The Application of Induced Pluripotent Stem Cells in Stem Cell Research and Ther

Posted by Chelsea Clark on December 31st, 2020

Induced pluripotent stem cells (iPSC) can self-renew indefinitely in culture and differentiate into all specialized cell types, including gametes. iPSC does not exist naturally but is produced from somatic cells ("induced" or "reprogrammed") in culture through ectopic co-expression of determined pluripotency factors. Since they can be produced from any healthy person or patient, iPSCs are regarded as a valuable resource for regenerative medicine to replace diseased or damaged tissues. In addition, reprogramming technology provides powerful tools for studying cell fate determination mechanisms and simulating human diseases, thereby greatly enhancing the possibility of discovering new drugs in the form of screening and treating life-threatening diseases through cell therapies based on strategies.

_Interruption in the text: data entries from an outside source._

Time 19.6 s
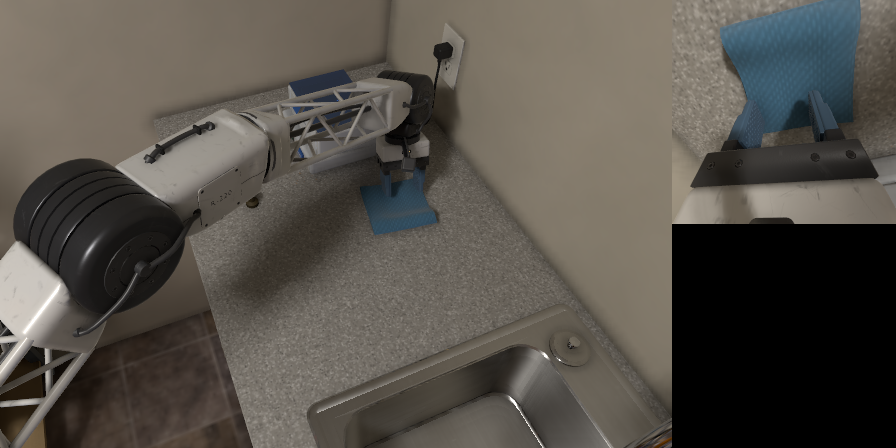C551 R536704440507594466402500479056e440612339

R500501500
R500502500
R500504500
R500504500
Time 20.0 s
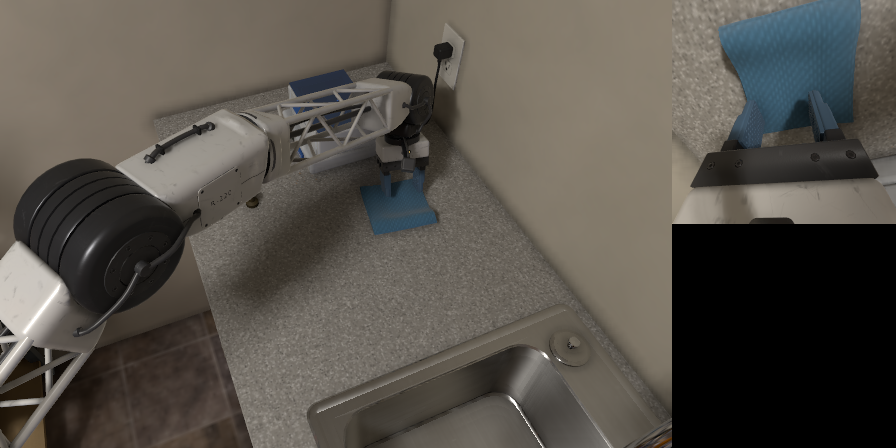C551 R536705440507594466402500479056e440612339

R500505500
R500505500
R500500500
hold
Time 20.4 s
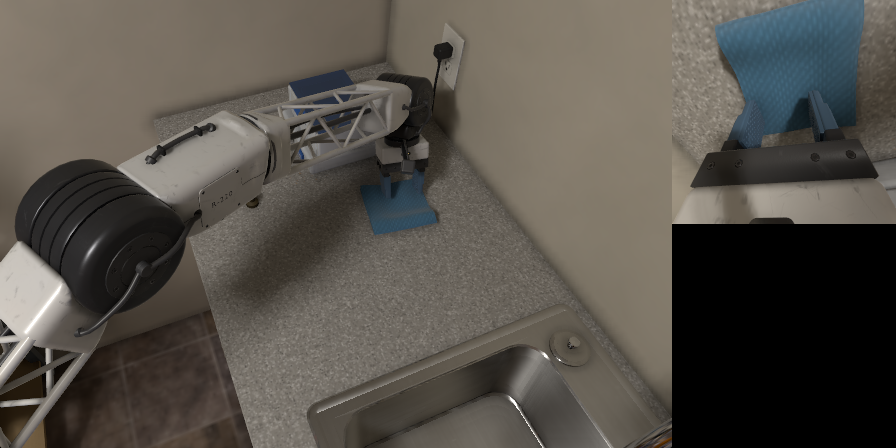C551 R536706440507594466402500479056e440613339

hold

Human iPSC is in many diseases that cannot be cured or effectively treated, such as neurodegenerative diseases of the central nervous system, heart disease, diabetes, and liver, lung, and kidney. Given that iPSC can be produced in a patient-specific way, it can be used for autologous transplantation, thereby avoiding the complications of host immune system rejection. Various methods have been used to induce the pluripotency of somatic cells, which can be classified as integrated methods, in which exogenous DNA sequences encoding reprogramming factors are inserted into the genome of the starting cell, and non-integrated methods, which does not require permanent genetic modification. Although the iPSC generated by the integrated method can be effectively used for basic research, the discovery of new drugs, screening of toxins, and in vitro disease simulation, the non-integrated method has significant advantages and can potentially produce “safe” iPSCs, thereby gaining success. Epidemic minimizes disease-causing mutations and is therefore considered more suitable for cell-based therapy.

Although non-integration methods are the preferred strategy for safe iPSC generation, in certain specific situations (for example, genetic methods to correct genetic diseases), it is possible to use integrative vectors or viruses. It is worth noting that, out of consideration of the safety of the application of genetically modified iPSCs in humans, regulatory agencies have always had strict inspection policies for the use of genetically modified cells for patient treatment. The recent approval of several genetically modified cell products has opened up new areas for gene therapy and has led to many clinical trials being carried out worldwide to study various gene therapies using different gene-editing tools (such as TALEN and CRISPR/Cas9 systems).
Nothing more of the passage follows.